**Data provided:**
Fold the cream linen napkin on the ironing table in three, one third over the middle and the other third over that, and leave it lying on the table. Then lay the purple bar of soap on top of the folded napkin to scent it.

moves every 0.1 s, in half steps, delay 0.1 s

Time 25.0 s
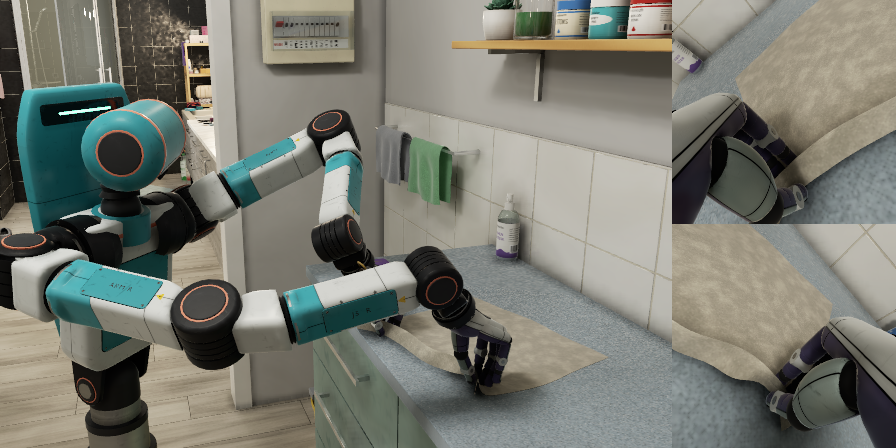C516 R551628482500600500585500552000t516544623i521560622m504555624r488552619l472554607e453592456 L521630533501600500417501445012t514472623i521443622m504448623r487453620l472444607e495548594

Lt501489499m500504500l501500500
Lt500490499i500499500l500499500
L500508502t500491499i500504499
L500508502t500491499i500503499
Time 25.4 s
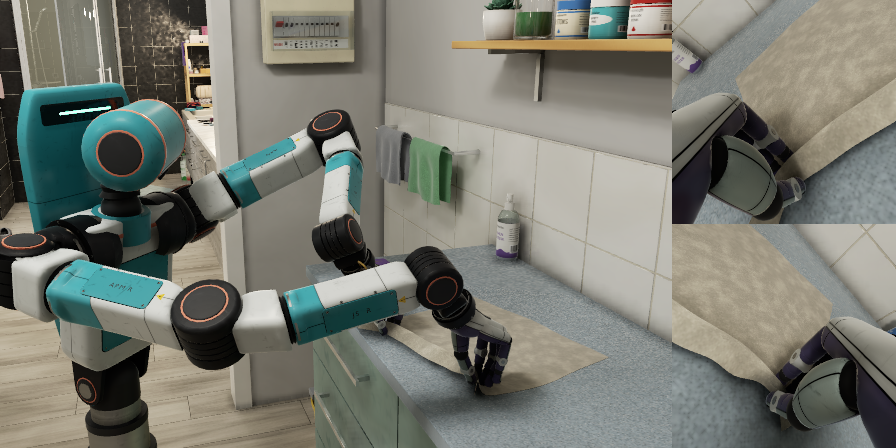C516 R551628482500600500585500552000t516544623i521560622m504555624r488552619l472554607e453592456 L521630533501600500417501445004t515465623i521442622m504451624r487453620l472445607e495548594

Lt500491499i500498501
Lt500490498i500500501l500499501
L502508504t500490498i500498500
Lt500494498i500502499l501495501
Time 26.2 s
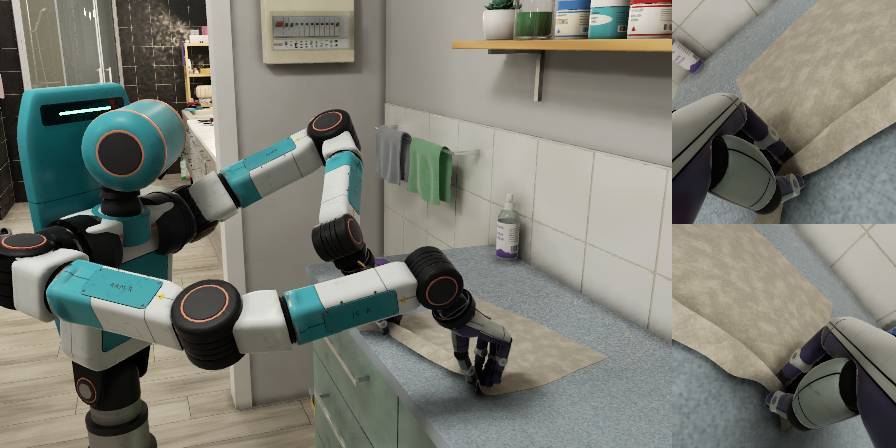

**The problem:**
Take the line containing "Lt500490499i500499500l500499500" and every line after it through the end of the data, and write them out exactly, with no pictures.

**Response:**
Lt500490499i500499500l500499500
L500508502t500491499i500504499
L500508502t500491499i500503499
Time 25.4 s
C516 R551628482500600500585500552000t516544623i521560622m504555624r488552619l472554607e453592456 L521630533501600500417501445004t515465623i521442622m504451624r487453620l472445607e495548594

Lt500491499i500498501
Lt500490498i500500501l500499501
L502508504t500490498i500498500
Lt500494498i500502499l501495501
Time 26.2 s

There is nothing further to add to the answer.